Мы долго пробирались по берегу, изрытому оврагами и пещерами. Прибой все так же равнодушно и сонно рокотал по гальке. Трудно было поверить, что человек может бессмысленно убить такого же, как он, человека перед лицом этой осенней, теплой, пахнущей чебрецом ночи, перед лицом шумящего спокойными волнами моря. По наивности своей я думал тогда, что зло всегда отступает перед красотой и что нельзя убить человека на глазах у Сикстинской мадонны или в Акрополе.
Смертельно хотелось курить. Выстрелы стихли. Мы залезли в первую же пещеру и закурили. Пожалуй, никогда в жизни я не испытывал такого наслаждения от папиросы.
Часа три мы просидели в пещере, потом вышли и крадучись пошли по берегу к санаторию Ландесмана. Все вокруг было тихо.
Против санатория мы, цепляясь за кусты и камни, влезли по отвесному обрыву к высокой крепостной ограде санатория. В цоколе ограды было пробито круглое отверстие для стока дождевой воды. Мы пролезли в него, потом завалили его камнями, хотя это было совершенно не нужно, и вошли в дом.
Назаров не спал. Он оторопел от нашего рассказа. В ванной, где не было окон, мы зажгли коптилку и впервые увидели себя. Платье было порвано, руки изодраны в кровь. Но, в общем, мы легко отделались от смерти.
Мы жадно напились чаю и опьянели. Конечно, не от чая, а от удивительного, ни с чем не сравнимого, какого-то невесомого чувства безопасности. Если есть полное счастье, то оно было в ту ночь с нами.
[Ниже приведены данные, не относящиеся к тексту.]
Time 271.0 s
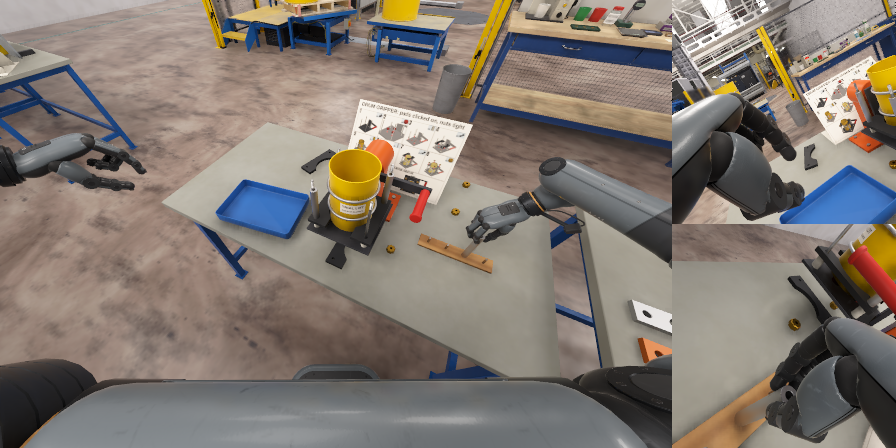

Мне хотелось, насколько возможно, продлить это чувство. Я оделся, взял одеяло и пошел в лоджию - глубокую нишу на втором этаже с выступающим балконом. В лоджии было темно. Ветер не проникал в нее, и меня никто не мог заметить с улицы.
Я сел в плетеный шезлонг, закутался в одеяло и так просидел до рассвета, прислушиваясь к звукам ночи.
Беспредельный морской шум не прекращался ни на минуту. Он набегал длинными волнами, то усиливаясь, то затихая. И ветер то начинал шуметь в голых деревьях, то замолкал, так же как и я, прислушиваясь к течению ночи. Но он не уходил, он был здесь. Я это знал по запаху мокрой гальки и по едва внятному трепету одинокого платанового листа.
Я заметил еще днем этот упрямый сизый лист, но сейчас, ночью, он казался мне маленьким живым существом, моим единственным бодрствующим другом.
Изредка из тьмы, из города, доносились ружейные выстрелы. После каждого выстрела долго лаяли собаки. Потом далеко в море мелькнул тусклый огонь и погас.
Все спало вокруг. Я часто засыпал на несколько минут, но сон этот был непрочен. То был полусон, когда с той ясностью, какая бывает только наяву, можно увидеть большие белые цветы, плывущие по ночному морю, или услышать, как поет скрипка, легкая, как детская ладонь.
В этом полусне я ощущал себя совсем иным, чем всегда,- очень спокойным, доверчивым, принимающим мир. И я слышал стихи, приходящие из морской темноты и похожие на женский шепот:
Что в имени тебе моем?
Оно умрет, как шум печальный
Волны, плеснувшей в берег дальний,
Как звук ночной в лесу глухом.
Последняя шрапнель
С каждым днем жизнь в Одессе становилась тревожнее. Бои с советскими частями шли уже под Вознесенском.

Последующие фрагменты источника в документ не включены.